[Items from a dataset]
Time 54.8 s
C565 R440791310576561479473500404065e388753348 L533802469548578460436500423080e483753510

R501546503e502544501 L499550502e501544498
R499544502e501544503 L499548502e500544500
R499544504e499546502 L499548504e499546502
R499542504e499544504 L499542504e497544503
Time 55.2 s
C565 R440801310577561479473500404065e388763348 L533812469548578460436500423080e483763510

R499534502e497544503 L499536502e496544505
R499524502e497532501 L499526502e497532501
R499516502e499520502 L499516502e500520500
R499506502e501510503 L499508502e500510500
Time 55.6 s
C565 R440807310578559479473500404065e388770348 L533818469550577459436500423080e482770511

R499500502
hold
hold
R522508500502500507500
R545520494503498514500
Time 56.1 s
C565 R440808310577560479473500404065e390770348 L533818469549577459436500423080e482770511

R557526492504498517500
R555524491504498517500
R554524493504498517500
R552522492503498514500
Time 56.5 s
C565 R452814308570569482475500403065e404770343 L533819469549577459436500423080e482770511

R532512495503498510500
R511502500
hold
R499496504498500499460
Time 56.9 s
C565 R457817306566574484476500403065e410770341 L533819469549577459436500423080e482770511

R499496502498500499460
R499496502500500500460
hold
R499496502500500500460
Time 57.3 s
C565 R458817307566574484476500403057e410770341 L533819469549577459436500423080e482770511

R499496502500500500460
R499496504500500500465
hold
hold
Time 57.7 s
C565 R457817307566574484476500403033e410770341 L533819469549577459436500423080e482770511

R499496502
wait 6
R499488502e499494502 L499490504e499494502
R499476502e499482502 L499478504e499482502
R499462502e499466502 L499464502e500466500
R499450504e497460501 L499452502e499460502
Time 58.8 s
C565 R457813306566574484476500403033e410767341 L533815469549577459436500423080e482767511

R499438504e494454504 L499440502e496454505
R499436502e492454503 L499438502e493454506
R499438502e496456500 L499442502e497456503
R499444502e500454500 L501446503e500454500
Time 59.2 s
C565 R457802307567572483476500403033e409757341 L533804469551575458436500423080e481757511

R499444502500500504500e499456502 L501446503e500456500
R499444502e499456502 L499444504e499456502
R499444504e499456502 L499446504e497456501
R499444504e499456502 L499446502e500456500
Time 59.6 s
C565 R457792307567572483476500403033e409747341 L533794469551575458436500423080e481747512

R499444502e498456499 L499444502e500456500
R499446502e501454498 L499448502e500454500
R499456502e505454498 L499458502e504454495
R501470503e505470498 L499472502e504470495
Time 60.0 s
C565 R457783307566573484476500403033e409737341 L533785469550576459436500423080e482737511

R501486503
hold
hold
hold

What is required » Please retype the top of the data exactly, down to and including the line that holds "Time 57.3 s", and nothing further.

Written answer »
Time 54.8 s
C565 R440791310576561479473500404065e388753348 L533802469548578460436500423080e483753510

R501546503e502544501 L499550502e501544498
R499544502e501544503 L499548502e500544500
R499544504e499546502 L499548504e499546502
R499542504e499544504 L499542504e497544503
Time 55.2 s
C565 R440801310577561479473500404065e388763348 L533812469548578460436500423080e483763510

R499534502e497544503 L499536502e496544505
R499524502e497532501 L499526502e497532501
R499516502e499520502 L499516502e500520500
R499506502e501510503 L499508502e500510500
Time 55.6 s
C565 R440807310578559479473500404065e388770348 L533818469550577459436500423080e482770511

R499500502
hold
hold
R522508500502500507500
R545520494503498514500
Time 56.1 s
C565 R440808310577560479473500404065e390770348 L533818469549577459436500423080e482770511

R557526492504498517500
R555524491504498517500
R554524493504498517500
R552522492503498514500
Time 56.5 s
C565 R452814308570569482475500403065e404770343 L533819469549577459436500423080e482770511

R532512495503498510500
R511502500
hold
R499496504498500499460
Time 56.9 s
C565 R457817306566574484476500403065e410770341 L533819469549577459436500423080e482770511

R499496502498500499460
R499496502500500500460
hold
R499496502500500500460
Time 57.3 s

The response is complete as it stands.